Antoine de Créqui Canaples (1531–1574) was a French Roman Catholic bishop and cardinal.

==Biography==

Antoine de Créqui Canaples was born in the Kingdom of France on 17 July 1531, the son of Jean de Créqui, seigneur of Canaples, and his wife Marie d'Acigné. After the death of his two brothers, he inherited his family's vast wealth; upon his death, he left this fortune to his sister's son Antoine de Blanchefort (the father of Charles de Blanchefort). In 1539, he was sent to Paris to be educated.

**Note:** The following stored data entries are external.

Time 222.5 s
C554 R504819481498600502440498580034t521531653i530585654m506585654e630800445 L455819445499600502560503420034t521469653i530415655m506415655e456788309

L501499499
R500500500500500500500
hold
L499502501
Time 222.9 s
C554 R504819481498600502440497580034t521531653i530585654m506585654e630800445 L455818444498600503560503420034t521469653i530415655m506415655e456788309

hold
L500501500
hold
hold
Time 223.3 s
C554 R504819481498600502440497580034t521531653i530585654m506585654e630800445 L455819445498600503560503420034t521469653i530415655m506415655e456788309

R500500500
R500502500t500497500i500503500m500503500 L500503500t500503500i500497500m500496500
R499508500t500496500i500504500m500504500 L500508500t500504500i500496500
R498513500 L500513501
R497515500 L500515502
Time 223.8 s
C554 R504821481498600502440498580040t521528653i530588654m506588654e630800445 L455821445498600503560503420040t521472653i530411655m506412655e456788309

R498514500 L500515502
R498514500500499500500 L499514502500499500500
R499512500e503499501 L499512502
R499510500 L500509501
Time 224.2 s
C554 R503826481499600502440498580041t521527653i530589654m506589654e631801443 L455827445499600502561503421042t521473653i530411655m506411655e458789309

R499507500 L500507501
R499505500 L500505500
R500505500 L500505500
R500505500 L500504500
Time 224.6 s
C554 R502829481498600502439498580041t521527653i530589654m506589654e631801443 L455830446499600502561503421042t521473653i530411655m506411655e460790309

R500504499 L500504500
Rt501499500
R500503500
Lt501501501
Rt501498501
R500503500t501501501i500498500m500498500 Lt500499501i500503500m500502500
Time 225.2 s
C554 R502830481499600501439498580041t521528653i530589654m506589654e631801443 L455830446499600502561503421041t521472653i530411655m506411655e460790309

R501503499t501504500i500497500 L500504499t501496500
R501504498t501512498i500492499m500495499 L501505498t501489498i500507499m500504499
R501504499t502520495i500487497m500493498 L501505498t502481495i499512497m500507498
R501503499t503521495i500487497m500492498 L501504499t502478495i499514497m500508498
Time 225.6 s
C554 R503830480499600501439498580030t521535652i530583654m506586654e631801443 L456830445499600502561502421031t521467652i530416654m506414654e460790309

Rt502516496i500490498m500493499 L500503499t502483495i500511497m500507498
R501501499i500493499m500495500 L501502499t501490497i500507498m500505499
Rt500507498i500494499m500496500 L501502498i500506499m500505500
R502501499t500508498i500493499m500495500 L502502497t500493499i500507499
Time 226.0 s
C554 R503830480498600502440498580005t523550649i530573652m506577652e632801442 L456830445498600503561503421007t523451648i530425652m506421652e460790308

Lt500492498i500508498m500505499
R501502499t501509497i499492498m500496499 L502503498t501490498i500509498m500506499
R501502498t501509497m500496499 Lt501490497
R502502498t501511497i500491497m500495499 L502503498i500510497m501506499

Créqui began his ecclesiastical career as a cleric in Thérouanne. He was designated Bishop of Thérouanne in 1553, but never occupied the see. He became Chancellor of the Order of Saint Michael and was a Knight of the Order of the Holy Spirit. He was also the Provost of the Premonstratensian Sélincourt Abbey.

In 1552, Henry II of France nominated him to be Bishop of Nantes. The cathedral chapter of Nantes Cathedral elected him Bishop of Nantes on 15 December 1553. He was subsequently ordained as a priest on the morning of 22 April 1554 by Gilles de Gaude, titular bishop of Rhaphanaea. Later that afternoon, he was then consecrated as a bishop by François de Laval, Bishop of Dol. On 14 July 1564 he was transferred to the Diocese of Amiens, exchanging his see with Cardinal Nicolas de Pellevé. He was a member of the French Conseil d'État under Charles IX of France.

Pope Pius IV made him a cardinal deacon in the consistory of 12 March 1565. He did not participate in the papal conclave of 1565-66 that elected Pope Pius V. On 13 March 1566 he received the red hat and the titular church of San Trifone in Posterula (a deaconry raised pro illa vice to the status of title). He did not participate in the papal conclave of 1572 that elected Pope Gregory XIII.

He died in Amiens on 20 June 1574. According to his will, he received heart burial, with his body being buried in the Benedictine Moreuil Abbey and his heart was buried in Amiens Cathedral.